2015年5月8日金曜日

【優れた技術を後世に】土木学会北海道支部が14年度技術賞選定

 土木学会北海道支部の14年度技術賞に「道道知床公園羅臼線マッカウストンネル」(北海道釧路建設管理部)、「網走湖塩淡境界層制御施設網走川水系網走川大曲堰」(北海道開発局網走開発建設部)、「施設整備事業の内配水施設国庫補助事業平岸配水池耐震改修工事(NO.1池)」(札幌市水道局)の3件が選ばれた。


 ◇マッカウストンネル◇
 道道知床公園羅臼線の羅臼町共栄町地区は、知床半島南側斜面の知床国立公園や世界遺産登録地域に隣接する地域だが、越波や地震、降雨による落石、土砂崩れなどによる通行止めで集落の孤立化も起きるなど、代替ルートの必要性が高まっていた。
 ルート上には北海道指定天然記念物であるヒカリゴケ生息地が存在していることから、生息環境を保全しながら安全な通行ルートを確保するため、防水型トンネル(ウオータータイト工法)を採用。
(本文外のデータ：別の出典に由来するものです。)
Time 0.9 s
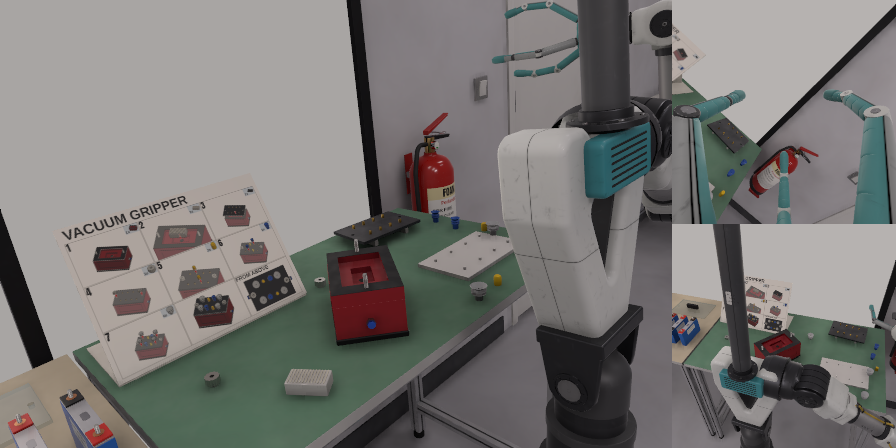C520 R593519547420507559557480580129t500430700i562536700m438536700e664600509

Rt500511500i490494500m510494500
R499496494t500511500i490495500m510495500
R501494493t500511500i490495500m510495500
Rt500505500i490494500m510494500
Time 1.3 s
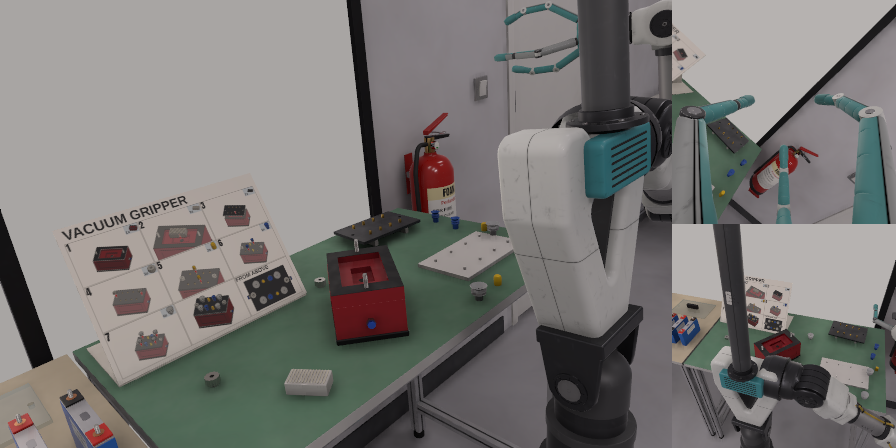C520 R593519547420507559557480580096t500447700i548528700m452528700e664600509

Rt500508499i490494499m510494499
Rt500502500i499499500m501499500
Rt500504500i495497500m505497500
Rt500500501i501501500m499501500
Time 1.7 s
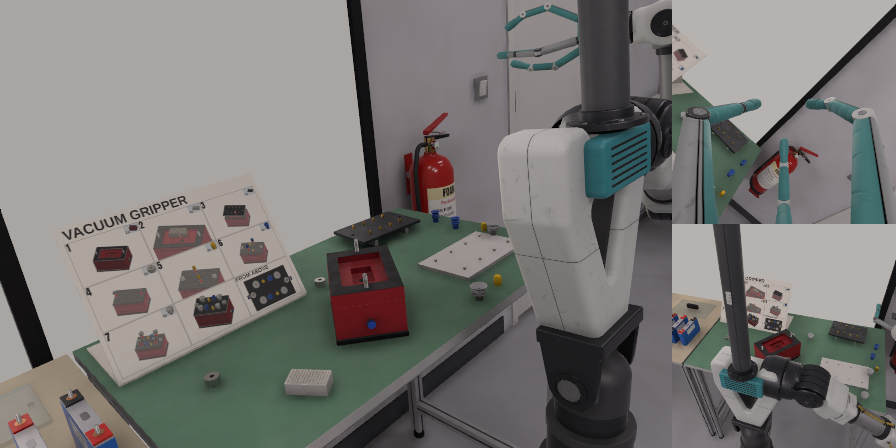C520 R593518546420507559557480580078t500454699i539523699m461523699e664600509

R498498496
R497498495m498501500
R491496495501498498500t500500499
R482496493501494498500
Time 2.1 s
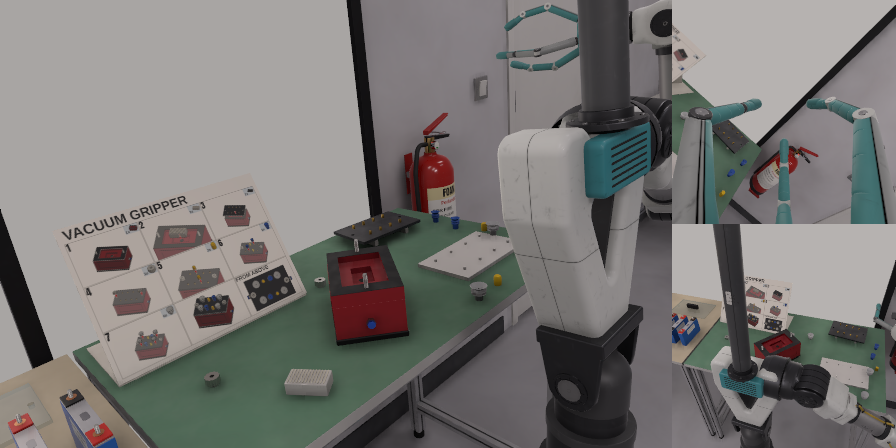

延長498・5メートルのうち、150メートルを防水型構造とし、コスト縮減も考慮した。
 施工前と施工中、施工後にヒカリゴケの生育環境をモニタリング調査するとともに、施工評議会を設置して有識者による検証を受けるなどし、万全の対応を図った。
 

 ◇網走川水系網走川大曲堰◇
 網走湖は、網走川の河口から約7キロに位置し、上部が淡水層、下部が塩水層の2層構造になっている。昭和50年代後半から淡水層の富栄養化により青潮が発生するなど水質が悪化し、特産品のヤマトシジミの資源量が大幅に減少する被害が発生していた。
 このため04年に水質改善行動計画を策定し、仮設ゲートによる塩水遡上制御実験を行い、堰のゲート天端高や運用方法を決定。10年10月に工事着手し、14年1月から運用している。
 現在実施しているモニタリング調査では、青潮発生の抑制やヤマトシジミの資源量の回復などの効果が確認されている。


 ◇平岸配水池耐震改修工事◇
 平岸配水池は四つの池で構成され、有効容量約10万立方メートル、給水人口54万人の北海道最大級の基幹配水池。1970年に建設されたNO.1池は耐震診断の結果、側壁と底版の曲げ耐力が不足しているため、耐震補強を行うこととなった。
 耐震改修工事では、北海道の水道事業体で初めて、設計から施工に至るまで一貫して3次元静的有限要素解析を導入し、地震対策の合理化、寒中コンクリートの高品質化を図り、耐震性と水密性を有するコンクリート構造物の施工を実現した。